As recommended [22], this finding triggered prompt control measures by the SES/PE to halt further cholera outbreaks in the infected area. The measures included health education, drinking water treatment (the population was instructed to filter and treat drinking water with sodium hypochlorite, and to cook food thoroughly), and a compulsory search for V. cholerae in the environment and in cases of acute diarrhea. Thirty V. cholerae strains were further isolated by culture. They were classified as O1 by a slide agglutination test and were positive for the rfbN gene characterizing the O1 serogroup, but none harbored the pathogenic genes evaluated by PCR.

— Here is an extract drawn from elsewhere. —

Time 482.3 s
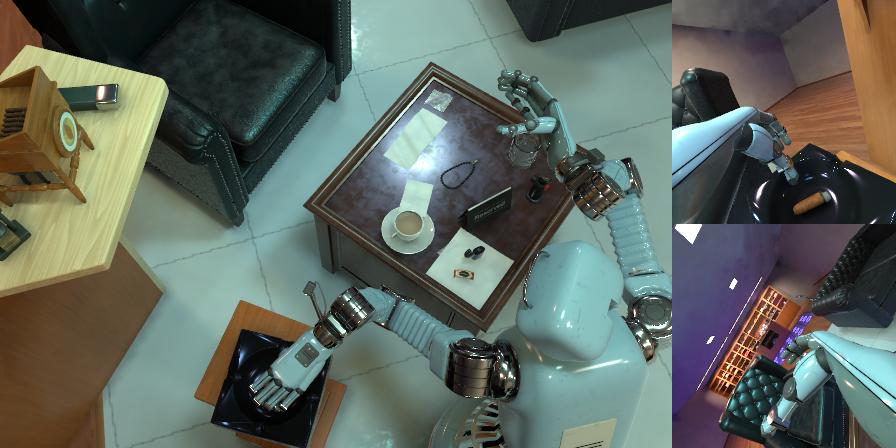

These results, together with the presence of nontoxigenic isolates in the same environment, are problematic because phage can infect V. cholerae O1 nontoxigenic isolates by the same way it infects other serogroups [5].

The close similarity among the isolates from the 2012, 2005, and 2004 events reveals the permanence of endemic V. cholerae O1 in the region. The slight divergences in their PFGE profiles are likely due to accumulated mutations resulting from the adaptive process of the bacteria to environmental and seasonal conditions. As anticipated, the Vc479-1 isolate from a diarrheic patient, although originated from the same place and time period as the cluster A samples, was genetically distinct (≥ differences 7) from the latter as it was revealed to be a non-O1 serogroup isolate. One O1 human 2004 isolate (Vc461/04) and the reference O1 strain (Vc569B) displayed unique pulsotypes and were isolated as singletons, most likely due to their specific toxigenic contents and different geographic origins.

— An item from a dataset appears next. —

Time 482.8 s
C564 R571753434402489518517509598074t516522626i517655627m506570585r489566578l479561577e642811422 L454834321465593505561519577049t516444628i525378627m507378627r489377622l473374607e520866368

In our study, isolates from different hydrographic basins displayed a clonal profile, possibly due to the presence of cyanobacteria, which are widespread in the region (PE State Department of Health, oral communication). According to Reidl and Klose [23], there is a direct relationship between cholera and algal blooms. It is likely that cyanobacteria are a contributing factor in the permanence of V. cholerae O1 in the aquatic environment, which depends on fecal contamination and/or environmental bacterial carriers [24].

In this paper, we report a sudden increase in V. cholerae O1 isolation in PE hydrographic basins from May to June 2012. The detection by MSTNPCR of four rfbN (serogroup O1)-positive culture-negative water samples, of which two were ctxA (cholera toxin) positive, suggests the presence of toxigenic V. cholerae strains and/or free phage in the environment. It is likely that phage infects toxigenic and nontoxigenic environmental strains by the same horizontal gene transfer mechanism by which it infects other serogroups. A genetic relationship was identified among V. cholerae O1 isolates. These findings indicate the possible emergence of pathogenic strains and the need for permanent monitoring of bacteria in the environment to avoid cholera outbreaks.

Conflict of Interests

The authors have no conflict of interests regarding this paper.